There is nothing wrong with that, you create value for the professor and the people who come here. To be truthfull, I would probably pay up to $10/month to read and post here. And there wouldnt be anything wrong with that either, to make money doing something you truly loved and giving enjoyment to other people. Why is that something to be denigrated?
Do men love their wives? Isnt that selfish? They dont love the neighbor lady [well maybe some do], they wouldnt move heaven and earth to save the doctor’s wife but they would to save their own wife. Why would you want to belittle that kind of feeling?
Maybe I dont understand Objectivism but that is what I think she meant by selfishness. She didnt mean, at least I havent seen any evidence [or maybe I missed it], to achieve a value at the expense of your integrity.
By the way Bernie Madoff really wasnt very selfish in the end was he?
Bron,
I thought you’d really appreciate the chance to show off one of the few things Ayn was right about. 😉 Now if we could just get you to realize that selfishness isn’t really a virtue. 😀
Gene H:
How do you know it is “derpy”? If something is right, its right and needs repeating.
Racism is wrong, it needs to be repeated.

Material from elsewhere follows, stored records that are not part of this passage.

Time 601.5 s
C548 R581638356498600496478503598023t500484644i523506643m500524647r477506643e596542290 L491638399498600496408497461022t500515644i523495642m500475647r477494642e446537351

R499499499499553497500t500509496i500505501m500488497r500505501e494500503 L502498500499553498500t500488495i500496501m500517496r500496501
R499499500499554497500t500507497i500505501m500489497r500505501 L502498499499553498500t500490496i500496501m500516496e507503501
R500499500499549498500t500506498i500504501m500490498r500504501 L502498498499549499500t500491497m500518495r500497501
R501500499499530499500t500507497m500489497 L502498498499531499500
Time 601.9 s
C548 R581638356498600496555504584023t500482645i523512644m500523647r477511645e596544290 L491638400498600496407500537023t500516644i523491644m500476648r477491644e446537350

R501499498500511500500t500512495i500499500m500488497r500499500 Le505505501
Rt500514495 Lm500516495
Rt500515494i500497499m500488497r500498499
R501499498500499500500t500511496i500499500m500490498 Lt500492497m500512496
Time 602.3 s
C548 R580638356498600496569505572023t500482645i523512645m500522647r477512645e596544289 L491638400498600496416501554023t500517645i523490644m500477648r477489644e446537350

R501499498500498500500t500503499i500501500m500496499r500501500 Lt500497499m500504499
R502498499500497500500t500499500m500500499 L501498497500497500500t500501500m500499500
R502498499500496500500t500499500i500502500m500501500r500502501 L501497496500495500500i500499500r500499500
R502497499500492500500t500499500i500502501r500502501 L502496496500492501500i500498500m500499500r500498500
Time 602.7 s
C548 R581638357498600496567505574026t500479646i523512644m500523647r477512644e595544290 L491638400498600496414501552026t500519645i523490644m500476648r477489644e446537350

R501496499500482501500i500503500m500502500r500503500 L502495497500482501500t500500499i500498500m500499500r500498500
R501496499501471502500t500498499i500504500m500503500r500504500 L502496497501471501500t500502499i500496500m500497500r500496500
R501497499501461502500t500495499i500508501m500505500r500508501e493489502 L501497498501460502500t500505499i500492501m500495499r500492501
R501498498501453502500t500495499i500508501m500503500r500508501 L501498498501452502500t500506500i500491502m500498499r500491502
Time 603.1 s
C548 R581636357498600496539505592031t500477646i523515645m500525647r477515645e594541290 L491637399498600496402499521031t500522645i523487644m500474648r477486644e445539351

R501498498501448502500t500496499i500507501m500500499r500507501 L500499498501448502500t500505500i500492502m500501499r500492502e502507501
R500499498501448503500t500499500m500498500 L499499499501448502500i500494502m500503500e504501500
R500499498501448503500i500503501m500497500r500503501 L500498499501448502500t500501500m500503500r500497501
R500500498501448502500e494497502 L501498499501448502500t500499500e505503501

“Racism is the lowest, most crudely primitive form of collectivism. It is the notion of ascribing moral, social or political significance to a man’s genetic lineage—the notion that a man’s intellectual and characterological traits are produced and transmitted by his internal body chemistry. Which means, in practice, that a man is to be judged, not by his own character and actions, but by the characters and actions of a collective of ancestors.
Racism claims that the content of a man’s mind (not his cognitive apparatus, but its content) is inherited; that a man’s convictions, values and character are determined before he is born, by physical factors beyond his control. This is the caveman’s version of the doctrine of innate ideas—or of inherited knowledge—which has been thoroughly refuted by philosophy and science. Racism is a doctrine of, by and for brutes. It is a barnyard or stock-farm version of collectivism, appropriate to a mentality that differentiates between various breeds of animals, but not between animals and men.
Like every form of determinism, racism invalidates the specific attribute which distinguishes man from all other living species: his rational faculty. Racism negates two aspects of man’s life: reason and choice, or mind and morality, replacing them with chemical predestination.”
how is that for a derp? Actually it isnt, that is the truth.